My idea is to automatically build (by Jenkins) a docker image for every green build, then deploy that image either by jenkins or by 'hand' (I'm not yet sure whether I want to automatically run each green build).
Getting to the point of having a new image built is easy. My question is about the deployment itself. What's the best practice to 'reload' or 'restart' a running docker container? Suppose the image changed for the container, how do I gracefully reload it while having a service running inside? Do I need to do the traditional dance with multiple running containers and load balancing or is there a 'dockery' way?
Suppose the image changed for the container, how do I gracefully reload it while having a service running inside?
You don't want this.
Docker is a simple system for managing apps and their dependencies.

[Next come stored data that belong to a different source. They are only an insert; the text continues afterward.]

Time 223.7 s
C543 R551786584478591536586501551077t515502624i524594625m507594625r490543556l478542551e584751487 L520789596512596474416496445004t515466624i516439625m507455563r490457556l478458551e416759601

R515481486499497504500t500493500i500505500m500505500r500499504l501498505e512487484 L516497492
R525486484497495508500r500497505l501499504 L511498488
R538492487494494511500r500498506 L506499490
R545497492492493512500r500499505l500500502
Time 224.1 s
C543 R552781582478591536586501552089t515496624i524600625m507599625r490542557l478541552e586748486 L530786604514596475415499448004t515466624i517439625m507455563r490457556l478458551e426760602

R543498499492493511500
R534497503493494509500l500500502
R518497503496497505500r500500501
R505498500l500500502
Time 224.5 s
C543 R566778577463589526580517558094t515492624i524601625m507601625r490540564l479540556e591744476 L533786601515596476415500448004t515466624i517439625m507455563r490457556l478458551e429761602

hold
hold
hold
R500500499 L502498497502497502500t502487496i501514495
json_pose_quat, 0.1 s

It's simple and robust because ALL dependencies of an application are bundled with it. If your app runs today on your laptop, it will run tomorrow on your server. This is because we have captured 100% of the "inputs" for your application.
As soon as you introduce concepts like "upgrade" and "restart", your application can (accidentally) store state internally. That means it might behave differently tomorrow than it does today (after being restarted and upgraded 100 times).

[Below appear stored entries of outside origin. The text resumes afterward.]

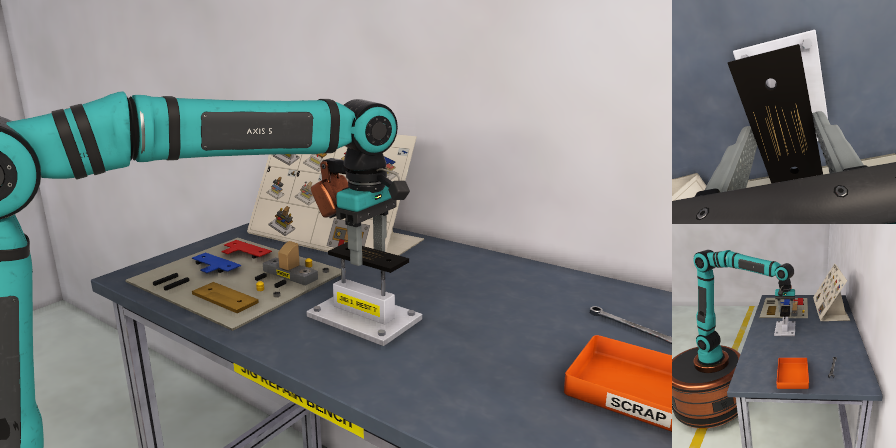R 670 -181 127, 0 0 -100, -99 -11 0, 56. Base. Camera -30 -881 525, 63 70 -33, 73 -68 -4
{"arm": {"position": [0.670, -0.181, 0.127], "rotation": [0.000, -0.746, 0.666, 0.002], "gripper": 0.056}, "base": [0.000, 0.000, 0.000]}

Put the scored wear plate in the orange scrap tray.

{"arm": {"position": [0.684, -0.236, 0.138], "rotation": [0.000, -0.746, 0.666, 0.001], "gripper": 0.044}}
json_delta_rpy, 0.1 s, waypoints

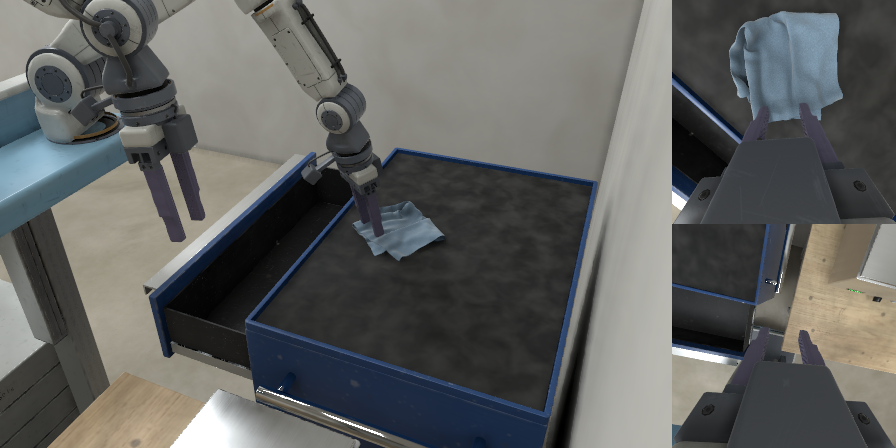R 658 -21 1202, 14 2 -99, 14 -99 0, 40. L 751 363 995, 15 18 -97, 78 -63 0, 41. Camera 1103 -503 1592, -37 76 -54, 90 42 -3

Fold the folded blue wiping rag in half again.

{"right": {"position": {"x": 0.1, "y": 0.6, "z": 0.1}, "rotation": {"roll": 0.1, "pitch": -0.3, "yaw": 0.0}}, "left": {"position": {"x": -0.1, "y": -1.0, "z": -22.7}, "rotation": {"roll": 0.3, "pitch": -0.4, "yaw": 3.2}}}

It's better use a load balancer (or similar) to transition between your versions than to try and muck with the philosophy of Docker.

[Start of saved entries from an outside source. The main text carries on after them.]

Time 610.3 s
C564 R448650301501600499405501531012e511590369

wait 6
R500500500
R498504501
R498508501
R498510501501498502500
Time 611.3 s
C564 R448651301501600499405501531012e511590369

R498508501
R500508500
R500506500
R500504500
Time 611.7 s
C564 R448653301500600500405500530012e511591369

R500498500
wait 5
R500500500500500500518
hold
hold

The Docker machine itself should always be immutable as you have to replace it for a new deployment. Storing state inside the Docker container will not work when you want to ship new releases often that you've built on your CI.
Docker supports Volumes which will let you write files that are permanent into some folder on the host. When you then upgrade the Docker container you use the same volume so you've got access to the same files written by the old container:
https://docs.docker.com/userguide/dockervolumes/